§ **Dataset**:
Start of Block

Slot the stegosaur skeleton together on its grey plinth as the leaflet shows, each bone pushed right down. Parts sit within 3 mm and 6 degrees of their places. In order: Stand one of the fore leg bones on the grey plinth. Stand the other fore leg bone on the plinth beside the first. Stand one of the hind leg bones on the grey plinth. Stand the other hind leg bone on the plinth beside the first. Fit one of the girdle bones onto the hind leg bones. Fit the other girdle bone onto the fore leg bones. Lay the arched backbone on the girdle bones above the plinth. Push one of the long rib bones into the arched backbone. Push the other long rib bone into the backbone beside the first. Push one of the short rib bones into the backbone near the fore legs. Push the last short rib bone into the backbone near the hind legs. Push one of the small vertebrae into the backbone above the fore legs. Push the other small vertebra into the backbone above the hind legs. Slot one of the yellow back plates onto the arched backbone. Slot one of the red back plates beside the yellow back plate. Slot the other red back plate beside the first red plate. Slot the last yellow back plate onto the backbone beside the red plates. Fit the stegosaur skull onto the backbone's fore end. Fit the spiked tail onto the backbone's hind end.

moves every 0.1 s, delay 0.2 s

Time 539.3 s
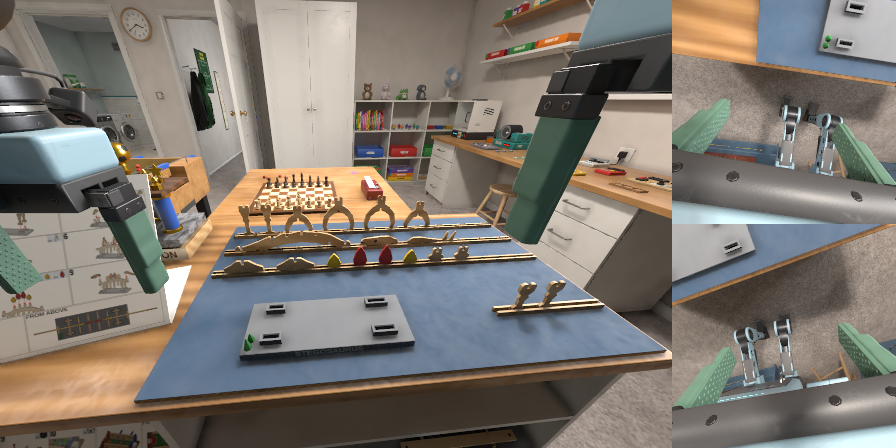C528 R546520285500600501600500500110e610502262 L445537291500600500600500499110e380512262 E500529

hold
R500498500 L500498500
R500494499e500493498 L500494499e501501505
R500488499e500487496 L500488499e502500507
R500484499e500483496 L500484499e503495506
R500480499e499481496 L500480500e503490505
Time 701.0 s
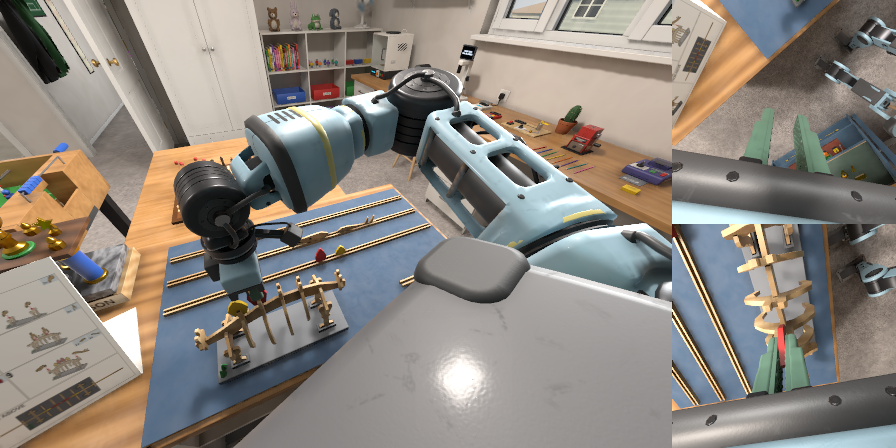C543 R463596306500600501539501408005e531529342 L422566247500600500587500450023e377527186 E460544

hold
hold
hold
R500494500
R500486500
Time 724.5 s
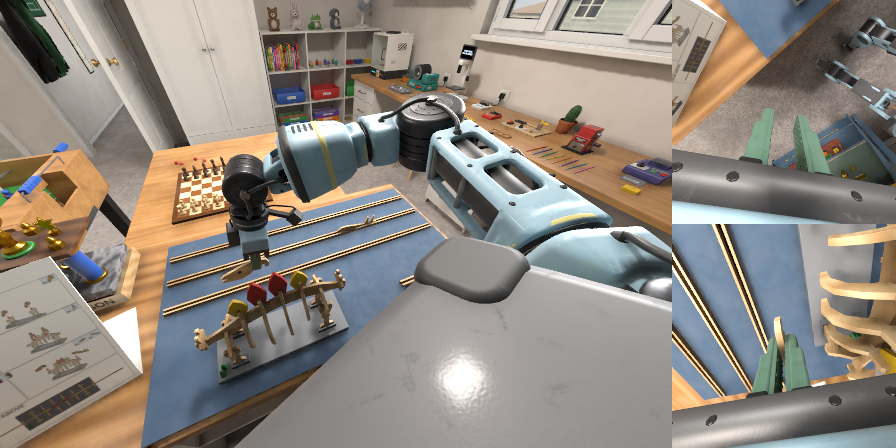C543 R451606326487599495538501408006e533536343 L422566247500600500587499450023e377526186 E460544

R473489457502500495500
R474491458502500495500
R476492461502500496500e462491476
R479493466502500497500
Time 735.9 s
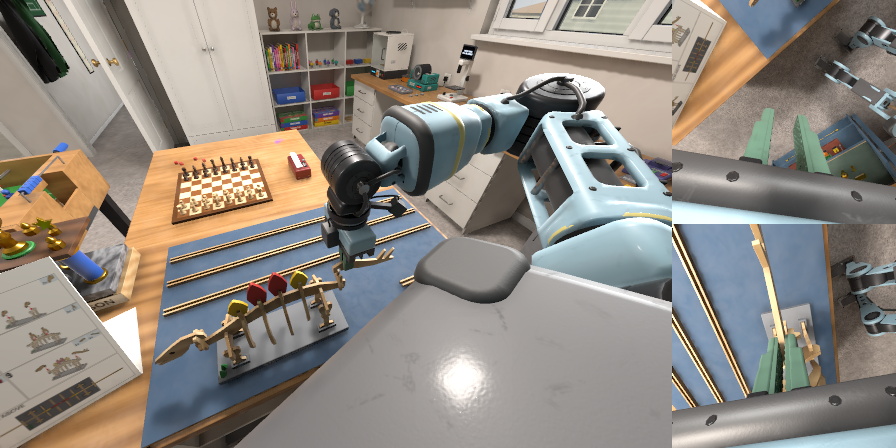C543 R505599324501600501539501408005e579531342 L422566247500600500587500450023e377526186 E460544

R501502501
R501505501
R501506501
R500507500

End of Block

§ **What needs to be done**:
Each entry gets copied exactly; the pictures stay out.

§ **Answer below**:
Slot the stegosaur skeleton together on its grey plinth as the leaflet shows, each bone pushed right down. Parts sit within 3 mm and 6 degrees of their places. In order: Stand one of the fore leg bones on the grey plinth. Stand the other fore leg bone on the plinth beside the first. Stand one of the hind leg bones on the grey plinth. Stand the other hind leg bone on the plinth beside the first. Fit one of the girdle bones onto the hind leg bones. Fit the other girdle bone onto the fore leg bones. Lay the arched backbone on the girdle bones above the plinth. Push one of the long rib bones into the arched backbone. Push the other long rib bone into the backbone beside the first. Push one of the short rib bones into the backbone near the fore legs. Push the last short rib bone into the backbone near the hind legs. Push one of the small vertebrae into the backbone above the fore legs. Push the other small vertebra into the backbone above the hind legs. Slot one of the yellow back plates onto the arched backbone. Slot one of the red back plates beside the yellow back plate. Slot the other red back plate beside the first red plate. Slot the last yellow back plate onto the backbone beside the red plates. Fit the stegosaur skull onto the backbone's fore end. Fit the spiked tail onto the backbone's hind end.

moves every 0.1 s, delay 0.2 s

Time 539.3 s
C528 R546520285500600501600500500110e610502262 L445537291500600500600500499110e380512262 E500529

hold
R500498500 L500498500
R500494499e500493498 L500494499e501501505
R500488499e500487496 L500488499e502500507
R500484499e500483496 L500484499e503495506
R500480499e499481496 L500480500e503490505
Time 701.0 s
C543 R463596306500600501539501408005e531529342 L422566247500600500587500450023e377527186 E460544

hold
hold
hold
R500494500
R500486500
Time 724.5 s
C543 R451606326487599495538501408006e533536343 L422566247500600500587499450023e377526186 E460544

R473489457502500495500
R474491458502500495500
R476492461502500496500e462491476
R479493466502500497500
Time 735.9 s
C543 R505599324501600501539501408005e579531342 L422566247500600500587500450023e377526186 E460544

R501502501
R501505501
R501506501
R500507500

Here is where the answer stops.